3) Pourquoi le miroir occupe-t-il, dans le travail de Fr. Frontisi et dans le champ culturel qu’elle explore, une place stratégique ? Parce que, du voir à l’être vu, de l’œil à l’objet de la vision, il y a circularité, relation spéculaire. Mais ne faut-il pas ajouter que dans les conceptions grecques, courantes et savantes, du rayon visuel, à la fois physique et psychique (chez Ptolémée encore, il est une sorte de prolongement matériel de l’âme), la difficulté n’est pas de comprendre comment on voit, ce qui supposerait qu’on se soit interrogé sur ce qu’est physiquement la lumière, sur l’œil comme dispositif optique produisant l’image rétinienne, sur l’instance psychique du sujet voyant ? La vision va comme de soi ; le seul problème est l’existence des illusions d’optique, des erreurs, des choses qu’on voit et qui n’ont pas de réalité ou qu’on voit là où elles ne sont pas3.
4) L’écart que nous établissons entre masque et visage n’est pas marqué dans le terme prosôpon. D’où une problématique différente centrée sur les multiples modalités suivant lesquelles le visage s’offre ou se dérobe à la vue. C’est dans ce cadre qu’apparaît pertinente, dans les représentations figurées, l’opposition face-profil. D’une certaine façon, ce qu’on pourrait appeler l’effet de masque est assumé par la facialité, dans la mesure même où elle est déviance par rapport à la norme. Ne faut-il pas aller plus loin ? Entre des êtres humains, le face-à-face (c’est-à-dire, dans le langage plastique, l’affrontement des deux visages de profil) signifie contact, communication, connaissance de soi et de l’autre. Le lien interindividuel s’établit par le croisement des regards. Mais cette réciprocité entre le voir et l’être vu n’apparaît heureuse qu’au niveau humain. L’œil des mortels ne peut contempler ni le visage des dieux, qui l’aveugle par excès de brillance, ni celui de la mort, totalement obscur. Face à ces puissances, le regard, l’œil, la vision ne fonctionnent plus sur le mode de la réciprocité ou de la réflexivité, ils pro-voquent tout au contraire l’arrachement à soi, à la lumière, à la vie et font basculer dans l’altérité complète ou partielle. Le prosôpon, dès lors, ne traduit plus l’échange des regards, mais la fascination d’un vis-à-vis par l’autre, il ne préside plus à la communication équilibrée : il engloutit ou il rejette. Comment l’analyse du prosôpon pourrait-elle ne pas prendre en compte cette dimension d’altérité ? Fr. Frontisi la retrouve dans sa lecture de la facialité dans le cas des mourants, de l’ivresse, des états extrêmes : le visage frontal, quand il s’agit de figure humaine, peut exprimer, dans la plastique, la rupture du lien social, l’évasion vers un ailleurs.
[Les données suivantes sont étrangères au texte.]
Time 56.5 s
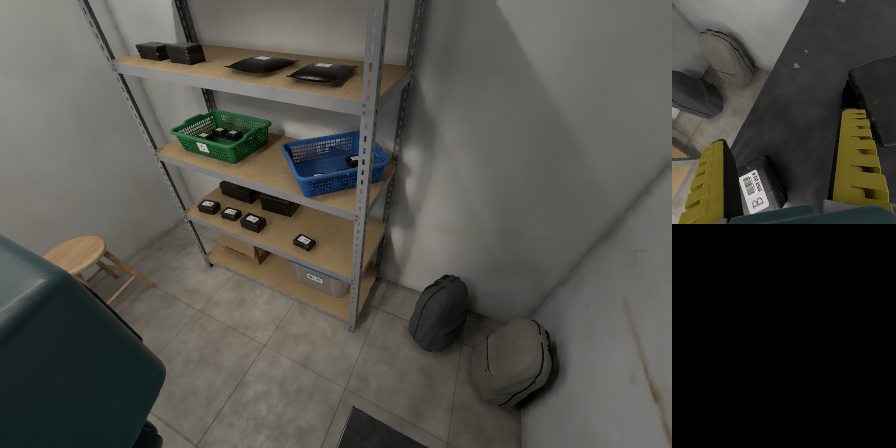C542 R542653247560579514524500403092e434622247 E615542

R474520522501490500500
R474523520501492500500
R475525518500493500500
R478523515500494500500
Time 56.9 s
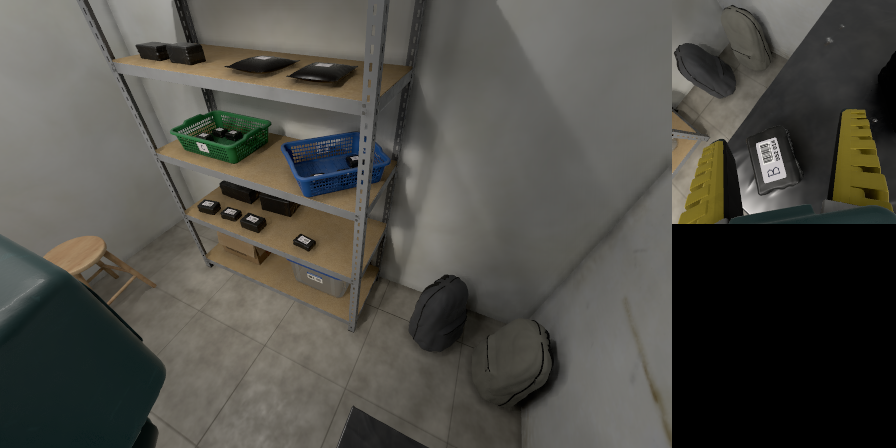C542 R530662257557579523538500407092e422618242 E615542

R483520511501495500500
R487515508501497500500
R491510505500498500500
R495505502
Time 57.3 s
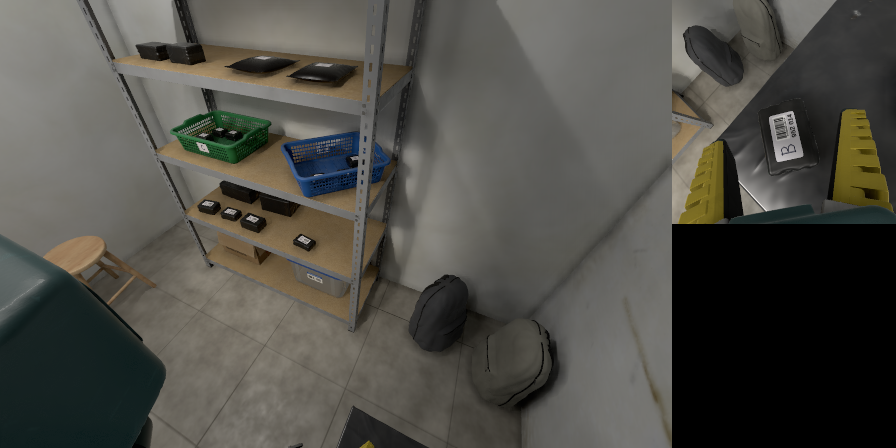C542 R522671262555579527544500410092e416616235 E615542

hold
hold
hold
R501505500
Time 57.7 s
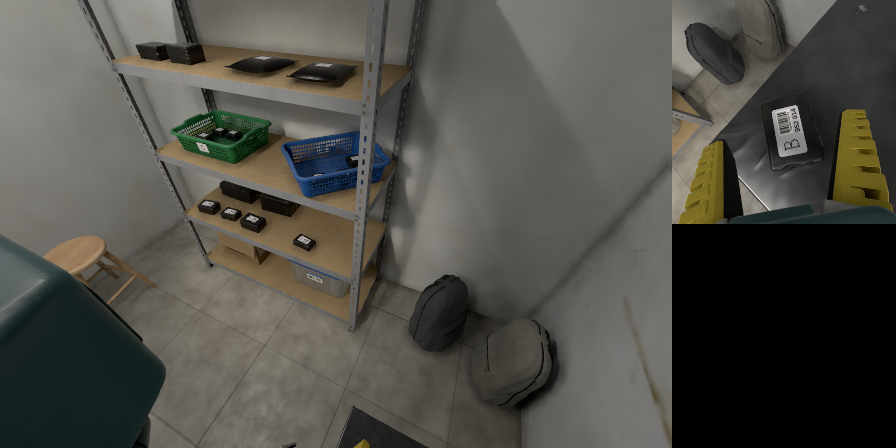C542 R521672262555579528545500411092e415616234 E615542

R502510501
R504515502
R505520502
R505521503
Comme la face de Gorgô ou de Dionysos, le visage humain produit un effet de masque quand, présenté de front, il apparaît porteur d’une altérité qui isole, qui met à part, presque toujours en excluant du groupe, parfois – si l’on suit Fr. Frontisi – en plaçant au-dessus et en dehors de la communauté par le fait même que le personnage figuré est emblématique de cette communauté tout entière.
Voir les deux livres de cet auteur : Le Dieu masque, Paris, 1991, et Du masque au visage, Paris, 1995.
Mythe et Tragédie, II, Paris, 1986, p. 25-45 (repris dans J.-P. Vernant et P. Vidal-Naquet, La Grèce ancienne, Paris, 1992, t.3, Rites de passage et Transgressions, p. 297-315).
Sur cet aspect l’article de Gérard Simon (« Derrière le miroir », Le Temps de la réflexion, II, 1981, p. 298-331) est fondamental.